The Art of Not Drowning
My palms were sweating so bad I could barely grip my phone. Across the pool, Jake was laughing at something Taylor said, tilting his head back like he was in a toothpaste commercial. I'd been functioning on three hours of sleep—thanks, zombie apocalypse marathon—and I was definitely not ready for the party of the century.
"You good?" Maya appeared beside me, holding two sodas. "You look like you've seen a ghost. Or like you're about to become one."
"I'm fine," I lied. "Just peachy. Totally normal human behavior."
She snorted. "You've been staring at Jake for twenty minutes. Either make a move or I'm doing it for you."
"I can't just—"
"Listen." She set down the sodas. "My cousin Lexie says the best way to get someone's attention is to be unpredictable. Be mysterious. Be a fox."
"A fox."
"Sly, clever, impossible to ignore. That's the vibe."
Before I could respond, the sky cracked open. Lightning splintered through the clouds like broken glass, illuminating everything in this stark, sudden flash. Someone screamed—okay, maybe it was me—and suddenly the party chaos escalated. Everyone scrambled for the covered patio while rain started hammering down in these huge, dramatic drops.
Jake grabbed my arm on the way past. "You coming?"
My brain short-circuited. "Yeah.

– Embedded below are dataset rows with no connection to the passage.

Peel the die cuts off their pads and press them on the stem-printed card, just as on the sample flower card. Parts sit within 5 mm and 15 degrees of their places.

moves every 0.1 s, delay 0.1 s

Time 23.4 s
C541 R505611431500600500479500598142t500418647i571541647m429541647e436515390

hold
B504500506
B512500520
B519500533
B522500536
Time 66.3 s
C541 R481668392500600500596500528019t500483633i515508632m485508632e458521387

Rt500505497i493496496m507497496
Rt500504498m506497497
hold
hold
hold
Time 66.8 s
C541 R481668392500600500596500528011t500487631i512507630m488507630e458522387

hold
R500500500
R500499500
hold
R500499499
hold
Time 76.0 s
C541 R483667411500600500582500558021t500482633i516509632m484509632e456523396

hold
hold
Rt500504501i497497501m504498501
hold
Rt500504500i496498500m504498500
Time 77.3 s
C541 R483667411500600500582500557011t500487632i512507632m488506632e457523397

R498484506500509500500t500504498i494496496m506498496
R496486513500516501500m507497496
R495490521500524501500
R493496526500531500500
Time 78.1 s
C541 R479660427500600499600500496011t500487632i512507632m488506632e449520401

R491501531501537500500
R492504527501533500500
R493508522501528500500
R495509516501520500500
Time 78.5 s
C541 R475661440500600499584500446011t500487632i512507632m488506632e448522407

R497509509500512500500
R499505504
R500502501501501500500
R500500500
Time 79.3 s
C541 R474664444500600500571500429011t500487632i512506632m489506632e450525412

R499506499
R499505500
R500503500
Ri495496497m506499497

Yeah, I'm—"
Then Taylor yelled, "LAST ONE IN THE POOL IS A ROTTEN EGG!" and suddenly people were diving in fully clothed, shrieking and surfacing like dolphins, and Jake was already halfway there, grinning back at me like this was the most normal thing in the world.
So I jumped.
The water was shockingly cold, electrifying, and I surfaced to laughter and rain and Jake right there saying, "You're actually insane," and for the first time all night, I wasn't overthinking every microscopic movement. I was just swimming in the rain while lightning turned the sky purple-white, feeling more alive than I had in weeks.
Maybe being a fox wasn't about being mysterious. Maybe it was about jumping in anyway.